Groysman is a loyal party soldier of President Petro Poroshenko. He is both the youngest prime minister of Ukraine as well as the first Jew to hold this office. When voted mayor of Vinnytsia, he was the youngest mayor of any Ukrainian city and a successful one, too, at his re-election he received almost 78 percent of the vote. In a different time, these credentials might have sufficed to consider him a reformist force, but after the EuroMaidan Revolution, the benchmark was raised and it is far from certain if Ukraine’s new prime minister will clear the bar.
The immediate response by Western diplomats and Ukraine experts has been lukewarm at best: phrases such as he will be measured by his results or benefit of the doubt generally summarize Groysman’s appointment. But there is doubt. Lots of it.

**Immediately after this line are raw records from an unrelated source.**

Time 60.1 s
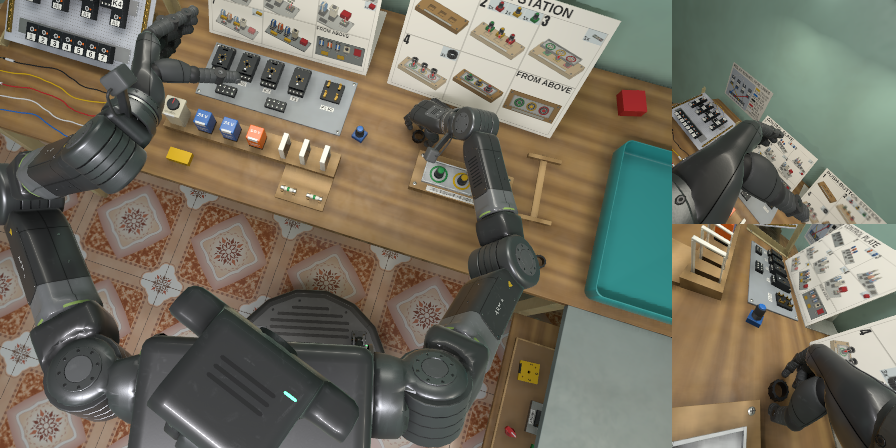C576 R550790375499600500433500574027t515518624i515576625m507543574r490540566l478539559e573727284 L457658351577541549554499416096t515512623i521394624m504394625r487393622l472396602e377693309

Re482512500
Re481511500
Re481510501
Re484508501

Ironically, much of this suspicion is not necessarily linked to Groysman himself, but to the circumstances of how he obtained his position. The current developments are very much the result of Poroshenko’s power grab, a political maneuver that began with the appointment of the ineffective General Prosecutor Viktor Shokin in February 2015. This continued with the side-lining of foreign reformist technocrats like Aivaras Abromavicius in the cabinet and concluded with a call for resignation of Prime Minister Arseniy Yatsenyuk himself.
Abandonment of principles
This was not a coup d’etat, just a political shake-up, the end of a political coalition, the price for jump-starting the Ukrainan reform-process again, or so it was claimed. But what was the price for this re-boot? Nothing more than the abandonment of the principles of the Revolution of Dignity (or EuroMaidan Revolution, the three-month uprising that ousted President Viktor Yanukovych on Feb. 22, 2014).

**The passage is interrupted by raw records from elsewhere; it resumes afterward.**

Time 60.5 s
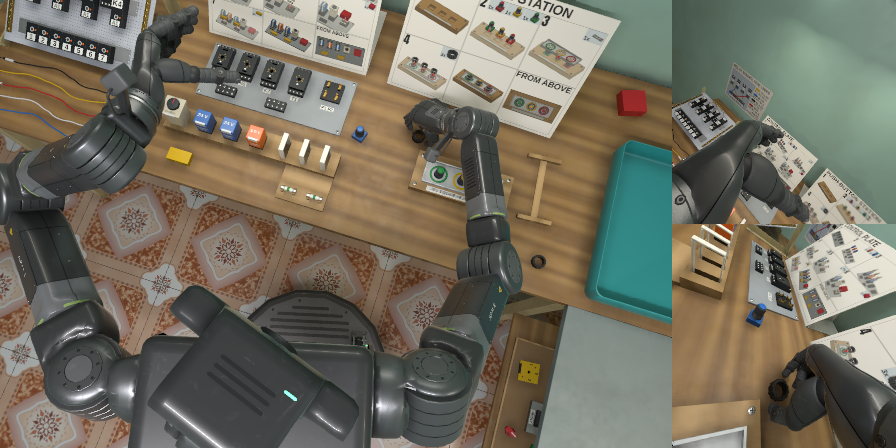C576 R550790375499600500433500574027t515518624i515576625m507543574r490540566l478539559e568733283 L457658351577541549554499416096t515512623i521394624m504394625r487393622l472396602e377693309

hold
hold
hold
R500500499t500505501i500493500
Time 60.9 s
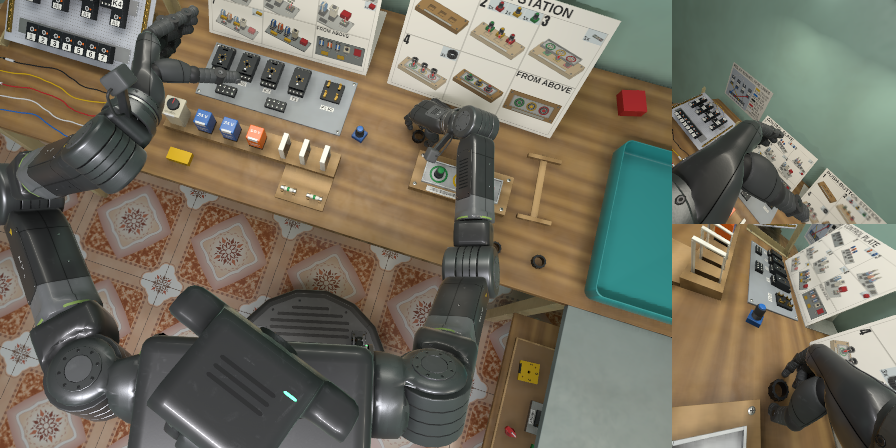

The international reformist technocrats who joined the government in December 2014 have all gone. It is painful and astonishing to see that Natalie Jaresko, the most accomplished finance minister that Ukraine ever had, was let go without any official acknowledgment of her historic contributions to the Ukrainian nation. Her departure is doubly painful, as for a brief moment, there was actually hope that she would become the next prime minister, making a real attempt to cut throught the Gordian Knot of Ukrainian politics. Yet the self-serving Ukrainian parliament no longer pretends to represent the interests of the Ukrainian people.

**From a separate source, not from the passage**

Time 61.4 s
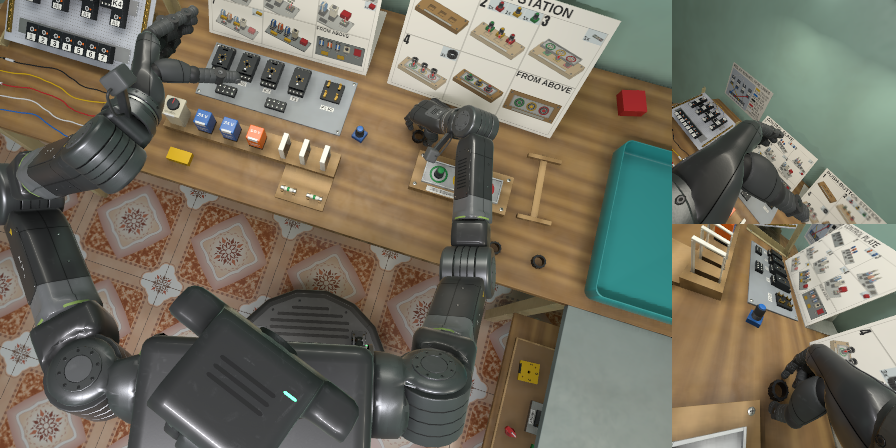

Instead of able, technocratic leaders with strong ties to the West, we see a less reformist, less competent cabinet, full of Poroshenko loyalists, almost none of which speak any Western languages. Furthermore, there has been a return of return of oligarch interests, as the new prime minister and his cabinet were not even able to receive all the votes of their own coalition and required both 23 votes of billionaire Igor Kolomoisiy’s Renaissance faction as well as 16 votes of the Will of the People group (another faction serving the interests of various oligarchs). It is a distinctly wobbly coalition which required three attempts to pass the Groysman program on his first day in office. This does not bode well.
Reforms despite parliament
At this point, the international community must realize that any relevant significant reforms have happened despite of the efforts of the Ukrainian parliament, not because of it. Every positive change happened either at the expense of the Ukrainian people, the dismantled network of Yanukovych or it was a non-negotiable demand of the International Monetary Fund and Ukraine’s international partners. The hope that the current coalition will be able to reinvigorate the reform process is nothing if not naive, and it is no surprise that the Western governments can barely hide their skepticism.
It is almost ironic that with his departure, one almost begins to miss Yatsenyuk: Despite his shortcomings and failures in politics, it was generally acknowledged that he was still the most competent prime minister that Ukraine has ever had, but he too realized at his appointment that he was on a kamikaze mission. However, while he no longer holds the office of prime minister, his mission is not yet over: As faction leader of the People’s Front with 81 votes of the current coalition, he has the power to trigger snap elections should the Poroshenko/Groysman government not deliver on their promises made to the Ukrainian people.
Should he fail to do so, he might very likely trigger a third Maidan Revolution.
Mohammad Zahoor is the owner and publisher of the Kyiv Post, part of his Kyiv-based ISTIL Group.